Awards are really nice. Personal recognition is really nice. But you can’t help but notice that it has been a year of serious accomplishment and dramatic school library creep across the board. My hope (always) is that a rising tide lifts all boats.
So explore ALL the wonderful contributors who made a difference and were nominated for an Edublogs Award. But also take a good long celebratory look at this Google Doc and see what a difference our own Geek Tribe has made. And then vote for your favorites!
The three of us starred all the library/librarian-connected projects we recognized. Please add stars to any we may have missed. (23 blogs in the official category of best librarian/ library blogs were nominated this time around!)
Congratulations all. Great work, tribe!
And as Gwyneth says, let’s embrace & welcome our new voices and recruit new Geek Tribe members! And no matter who wins the Edublog awards — really, we all win!

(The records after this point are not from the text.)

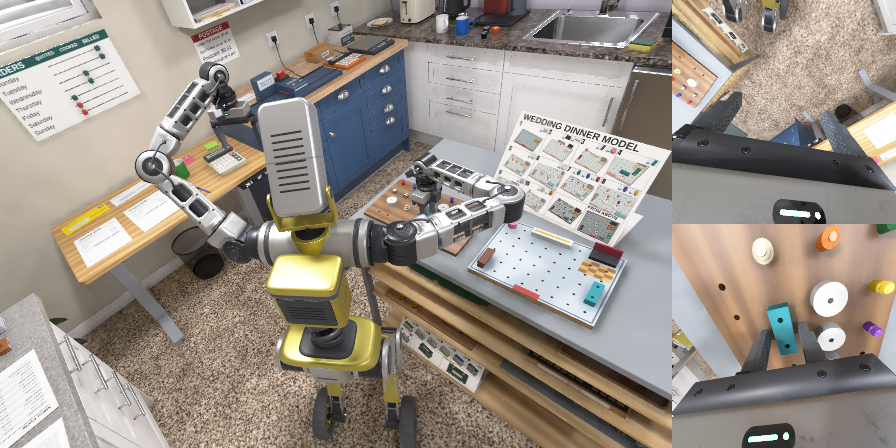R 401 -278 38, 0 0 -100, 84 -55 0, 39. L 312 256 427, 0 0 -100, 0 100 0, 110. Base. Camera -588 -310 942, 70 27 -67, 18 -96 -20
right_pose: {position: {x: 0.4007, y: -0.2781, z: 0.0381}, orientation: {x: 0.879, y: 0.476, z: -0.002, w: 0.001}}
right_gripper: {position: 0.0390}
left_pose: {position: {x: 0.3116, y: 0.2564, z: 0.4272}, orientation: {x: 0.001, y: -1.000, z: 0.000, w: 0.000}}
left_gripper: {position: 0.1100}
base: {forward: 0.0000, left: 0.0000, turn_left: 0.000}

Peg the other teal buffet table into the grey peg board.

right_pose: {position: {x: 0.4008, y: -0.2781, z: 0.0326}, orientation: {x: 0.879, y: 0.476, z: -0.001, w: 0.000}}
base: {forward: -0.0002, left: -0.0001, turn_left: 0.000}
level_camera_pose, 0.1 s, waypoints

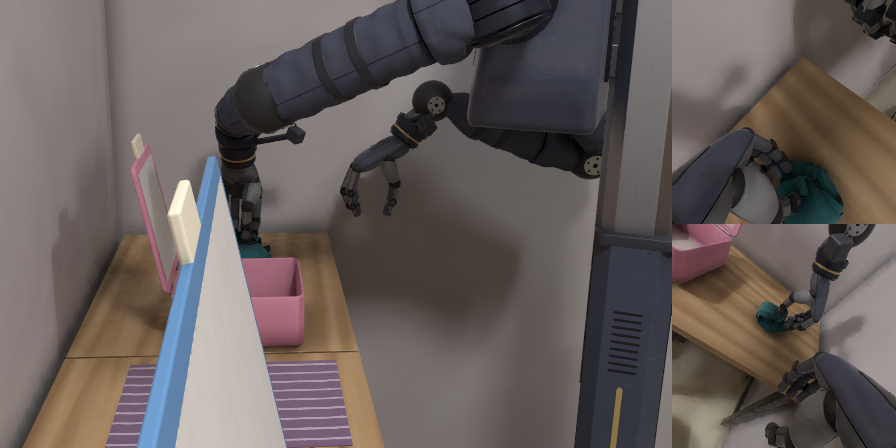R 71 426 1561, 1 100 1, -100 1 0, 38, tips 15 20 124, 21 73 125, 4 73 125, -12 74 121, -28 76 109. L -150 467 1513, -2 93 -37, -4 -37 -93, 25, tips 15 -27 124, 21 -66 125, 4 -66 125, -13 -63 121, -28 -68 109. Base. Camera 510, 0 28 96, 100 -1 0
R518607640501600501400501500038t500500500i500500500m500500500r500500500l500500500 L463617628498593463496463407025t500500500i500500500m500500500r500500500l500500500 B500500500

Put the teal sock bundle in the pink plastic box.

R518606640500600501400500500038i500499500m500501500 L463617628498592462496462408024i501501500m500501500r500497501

We are stronger when we share!
~ Gwyneth – Joyce – Shannon -
Wednesday, November 24, 2010
Celebrating Ivy + Bean Day with Brook Forest Elementary
Friday, October 8, 2010
The Power of the FIRST Connection With Merton Community School!

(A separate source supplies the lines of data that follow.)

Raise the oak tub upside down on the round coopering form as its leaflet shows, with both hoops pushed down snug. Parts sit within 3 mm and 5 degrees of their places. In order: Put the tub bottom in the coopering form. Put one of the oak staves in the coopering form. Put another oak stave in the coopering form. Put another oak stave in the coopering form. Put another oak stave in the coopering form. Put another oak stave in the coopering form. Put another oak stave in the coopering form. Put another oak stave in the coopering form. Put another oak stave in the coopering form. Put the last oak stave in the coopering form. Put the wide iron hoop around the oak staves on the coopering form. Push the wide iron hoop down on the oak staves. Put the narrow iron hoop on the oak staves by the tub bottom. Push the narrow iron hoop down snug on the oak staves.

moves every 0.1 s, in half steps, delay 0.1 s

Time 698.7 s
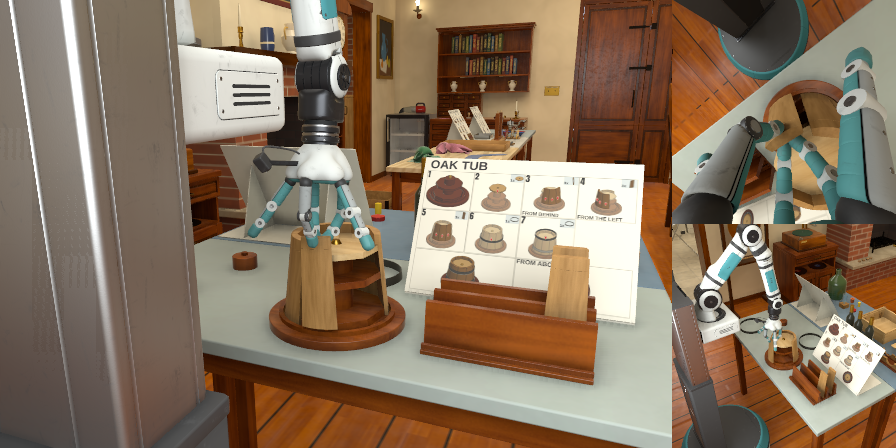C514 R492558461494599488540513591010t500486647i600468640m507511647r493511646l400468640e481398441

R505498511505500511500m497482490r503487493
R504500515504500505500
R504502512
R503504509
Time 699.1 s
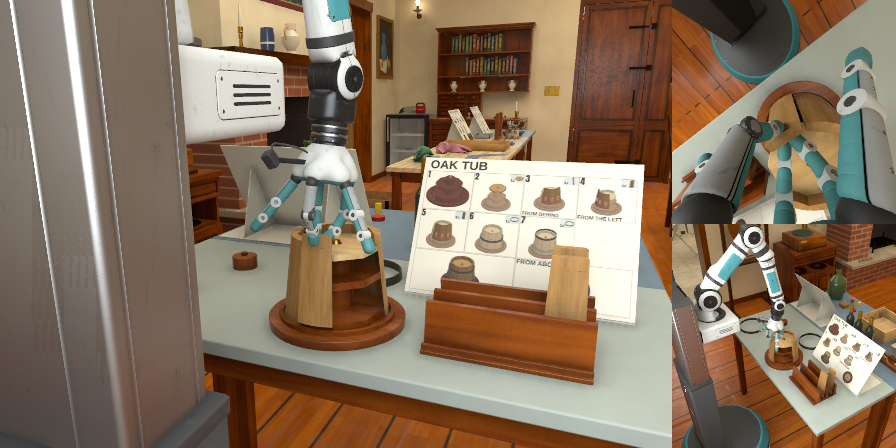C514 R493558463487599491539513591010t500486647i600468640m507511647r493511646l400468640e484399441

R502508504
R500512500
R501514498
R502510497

On Monday morning before school, 2 kindergarten teachers, 2 second grade teachers, 2 third grade teachers, the Merton technology teacher, the Van Meter Elementary principal, and the Van Meter teacher librarian sat down to talk about how they could start connecting their two schools and the different classrooms. The meeting was so exciting and everyone enjoyed the conversation of how the two schools could connect, learn, and create with one another. The unique piece of the meeting is that we were over 300 miles apart in two different towns.
On this day, Van Meter Community School in Van Meter, Iowa and Merton Community School in Merton, Wisconsin were collaborating through Skype and taking their students' learning outside of the school walls. Lisa Morowski, Merton's technology teacher, and myself, the district teacher librarian, connected on Twitter a few weeks ago and soon after started planning our first activity to kick off this new partnership. We shared the idea with the teachers, collaborated on times that would work, and set our plans into motion. What an exciting week this would be!

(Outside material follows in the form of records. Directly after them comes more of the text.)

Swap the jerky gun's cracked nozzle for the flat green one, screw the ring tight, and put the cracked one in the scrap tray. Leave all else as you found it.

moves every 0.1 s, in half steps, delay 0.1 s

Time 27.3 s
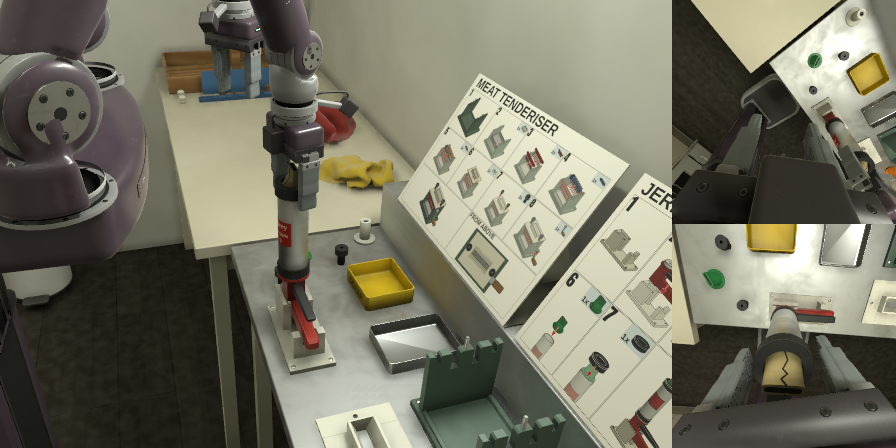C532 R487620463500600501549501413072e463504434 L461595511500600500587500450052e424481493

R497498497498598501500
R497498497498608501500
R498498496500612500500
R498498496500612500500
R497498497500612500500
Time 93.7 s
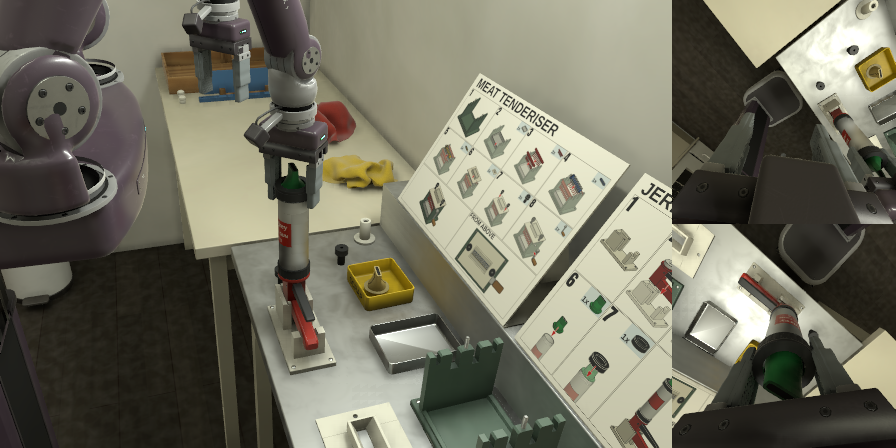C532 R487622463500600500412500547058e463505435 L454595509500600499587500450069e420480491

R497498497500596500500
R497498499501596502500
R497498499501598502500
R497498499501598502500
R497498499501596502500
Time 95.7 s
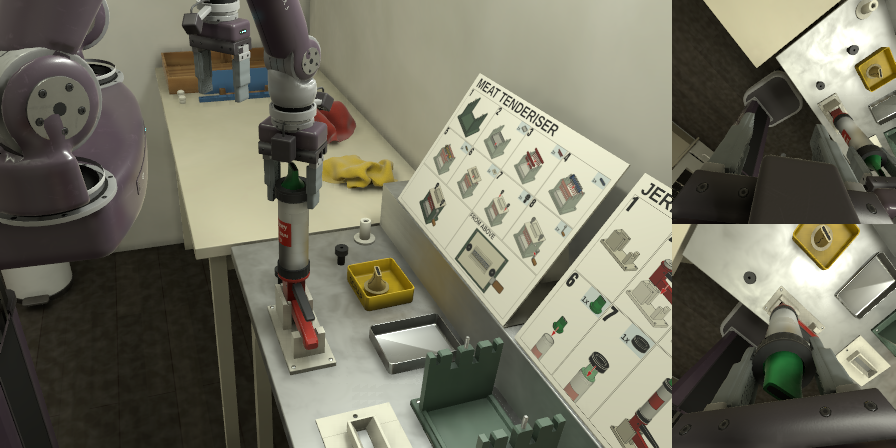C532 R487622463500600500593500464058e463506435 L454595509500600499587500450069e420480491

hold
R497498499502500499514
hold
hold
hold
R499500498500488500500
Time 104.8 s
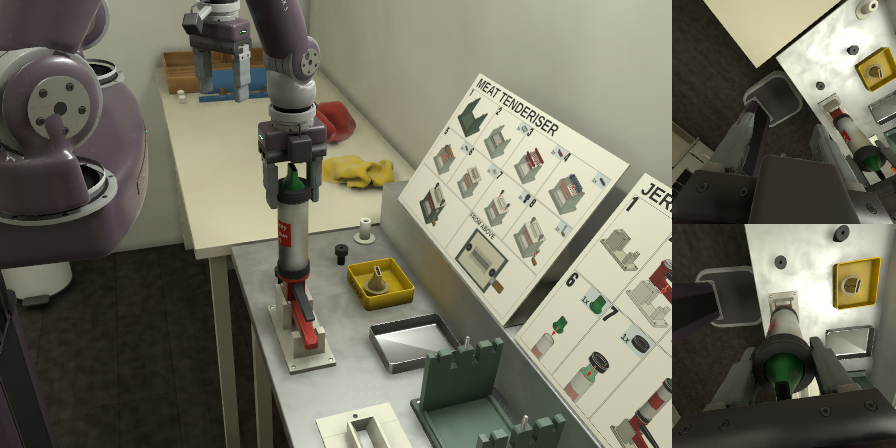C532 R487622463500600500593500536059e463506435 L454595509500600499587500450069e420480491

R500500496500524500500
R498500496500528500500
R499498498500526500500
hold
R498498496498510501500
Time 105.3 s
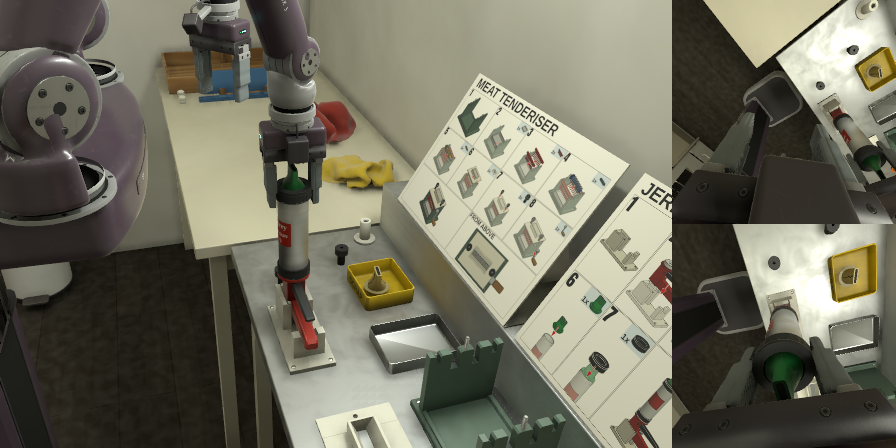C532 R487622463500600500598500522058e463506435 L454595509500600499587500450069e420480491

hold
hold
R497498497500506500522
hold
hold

Today was the first day our students connected! It happened in the two kindergarten classrooms. As I watched our kindergarten students being read Where The Wild Things Are by Maurice Sendak from the classroom in Wisconsin, I could feel the connections starting. The students were engaged, excited, and sharing. It was hard not to smile as I watched them meet their new friends. And I loved it when one asked, "When are we going to get to go and visit the Wisconsin students?"
I have had people ask me before, "What is the power in these Skype connections? What do students really get out of them?"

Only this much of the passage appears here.